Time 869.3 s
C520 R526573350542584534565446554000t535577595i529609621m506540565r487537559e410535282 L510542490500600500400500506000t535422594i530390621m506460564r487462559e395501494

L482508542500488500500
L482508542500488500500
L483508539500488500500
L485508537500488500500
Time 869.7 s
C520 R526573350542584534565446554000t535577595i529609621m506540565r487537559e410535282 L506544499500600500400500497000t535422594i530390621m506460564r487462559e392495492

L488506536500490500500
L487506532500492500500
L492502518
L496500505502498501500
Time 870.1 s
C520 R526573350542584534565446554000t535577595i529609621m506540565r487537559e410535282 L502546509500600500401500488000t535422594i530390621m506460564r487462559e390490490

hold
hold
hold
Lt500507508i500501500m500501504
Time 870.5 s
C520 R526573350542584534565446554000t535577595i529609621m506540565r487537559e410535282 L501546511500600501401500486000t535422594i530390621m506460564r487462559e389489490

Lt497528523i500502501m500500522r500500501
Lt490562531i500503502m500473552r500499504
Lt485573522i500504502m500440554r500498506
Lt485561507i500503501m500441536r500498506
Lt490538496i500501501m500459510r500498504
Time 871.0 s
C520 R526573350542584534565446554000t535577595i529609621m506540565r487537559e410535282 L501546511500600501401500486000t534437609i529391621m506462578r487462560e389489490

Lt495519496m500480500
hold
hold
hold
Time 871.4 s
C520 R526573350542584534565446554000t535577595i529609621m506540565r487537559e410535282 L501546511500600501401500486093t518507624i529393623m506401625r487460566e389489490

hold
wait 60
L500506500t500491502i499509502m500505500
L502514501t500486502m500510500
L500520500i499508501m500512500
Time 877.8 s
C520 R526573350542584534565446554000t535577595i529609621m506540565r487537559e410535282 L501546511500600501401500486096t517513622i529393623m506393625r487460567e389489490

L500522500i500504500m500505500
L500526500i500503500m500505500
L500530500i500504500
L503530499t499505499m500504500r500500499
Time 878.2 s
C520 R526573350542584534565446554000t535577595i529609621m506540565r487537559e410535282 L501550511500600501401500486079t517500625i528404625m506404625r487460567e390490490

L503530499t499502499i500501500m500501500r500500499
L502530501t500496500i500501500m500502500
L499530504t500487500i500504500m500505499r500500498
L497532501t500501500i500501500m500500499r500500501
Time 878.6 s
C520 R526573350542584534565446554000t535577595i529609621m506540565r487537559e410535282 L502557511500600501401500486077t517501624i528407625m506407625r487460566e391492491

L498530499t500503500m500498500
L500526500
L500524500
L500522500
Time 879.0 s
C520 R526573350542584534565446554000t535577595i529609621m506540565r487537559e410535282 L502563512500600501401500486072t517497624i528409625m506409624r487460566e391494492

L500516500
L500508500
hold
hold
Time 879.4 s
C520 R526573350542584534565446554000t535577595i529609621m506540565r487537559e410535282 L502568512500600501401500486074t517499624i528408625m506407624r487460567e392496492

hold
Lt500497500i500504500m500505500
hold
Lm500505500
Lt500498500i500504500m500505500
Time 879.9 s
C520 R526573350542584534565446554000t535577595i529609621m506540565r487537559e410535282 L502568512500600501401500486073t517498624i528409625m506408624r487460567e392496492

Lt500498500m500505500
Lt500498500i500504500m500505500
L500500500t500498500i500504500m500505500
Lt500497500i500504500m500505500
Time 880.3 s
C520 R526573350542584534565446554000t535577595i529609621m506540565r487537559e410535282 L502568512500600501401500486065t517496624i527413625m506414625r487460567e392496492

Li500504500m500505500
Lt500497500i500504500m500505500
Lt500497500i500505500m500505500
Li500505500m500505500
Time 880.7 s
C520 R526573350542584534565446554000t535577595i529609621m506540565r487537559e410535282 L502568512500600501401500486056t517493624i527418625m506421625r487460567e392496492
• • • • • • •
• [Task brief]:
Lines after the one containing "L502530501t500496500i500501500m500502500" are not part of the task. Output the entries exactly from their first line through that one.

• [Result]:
Time 869.3 s
C520 R526573350542584534565446554000t535577595i529609621m506540565r487537559e410535282 L510542490500600500400500506000t535422594i530390621m506460564r487462559e395501494

L482508542500488500500
L482508542500488500500
L483508539500488500500
L485508537500488500500
Time 869.7 s
C520 R526573350542584534565446554000t535577595i529609621m506540565r487537559e410535282 L506544499500600500400500497000t535422594i530390621m506460564r487462559e392495492

L488506536500490500500
L487506532500492500500
L492502518
L496500505502498501500
Time 870.1 s
C520 R526573350542584534565446554000t535577595i529609621m506540565r487537559e410535282 L502546509500600500401500488000t535422594i530390621m506460564r487462559e390490490

hold
hold
hold
Lt500507508i500501500m500501504
Time 870.5 s
C520 R526573350542584534565446554000t535577595i529609621m506540565r487537559e410535282 L501546511500600501401500486000t535422594i530390621m506460564r487462559e389489490

Lt497528523i500502501m500500522r500500501
Lt490562531i500503502m500473552r500499504
Lt485573522i500504502m500440554r500498506
Lt485561507i500503501m500441536r500498506
Lt490538496i500501501m500459510r500498504
Time 871.0 s
C520 R526573350542584534565446554000t535577595i529609621m506540565r487537559e410535282 L501546511500600501401500486000t534437609i529391621m506462578r487462560e389489490

Lt495519496m500480500
hold
hold
hold
Time 871.4 s
C520 R526573350542584534565446554000t535577595i529609621m506540565r487537559e410535282 L501546511500600501401500486093t518507624i529393623m506401625r487460566e389489490

hold
wait 60
L500506500t500491502i499509502m500505500
L502514501t500486502m500510500
L500520500i499508501m500512500
Time 877.8 s
C520 R526573350542584534565446554000t535577595i529609621m506540565r487537559e410535282 L501546511500600501401500486096t517513622i529393623m506393625r487460567e389489490

L500522500i500504500m500505500
L500526500i500503500m500505500
L500530500i500504500
L503530499t499505499m500504500r500500499
Time 878.2 s
C520 R526573350542584534565446554000t535577595i529609621m506540565r487537559e410535282 L501550511500600501401500486079t517500625i528404625m506404625r487460567e390490490

L503530499t499502499i500501500m500501500r500500499
L502530501t500496500i500501500m500502500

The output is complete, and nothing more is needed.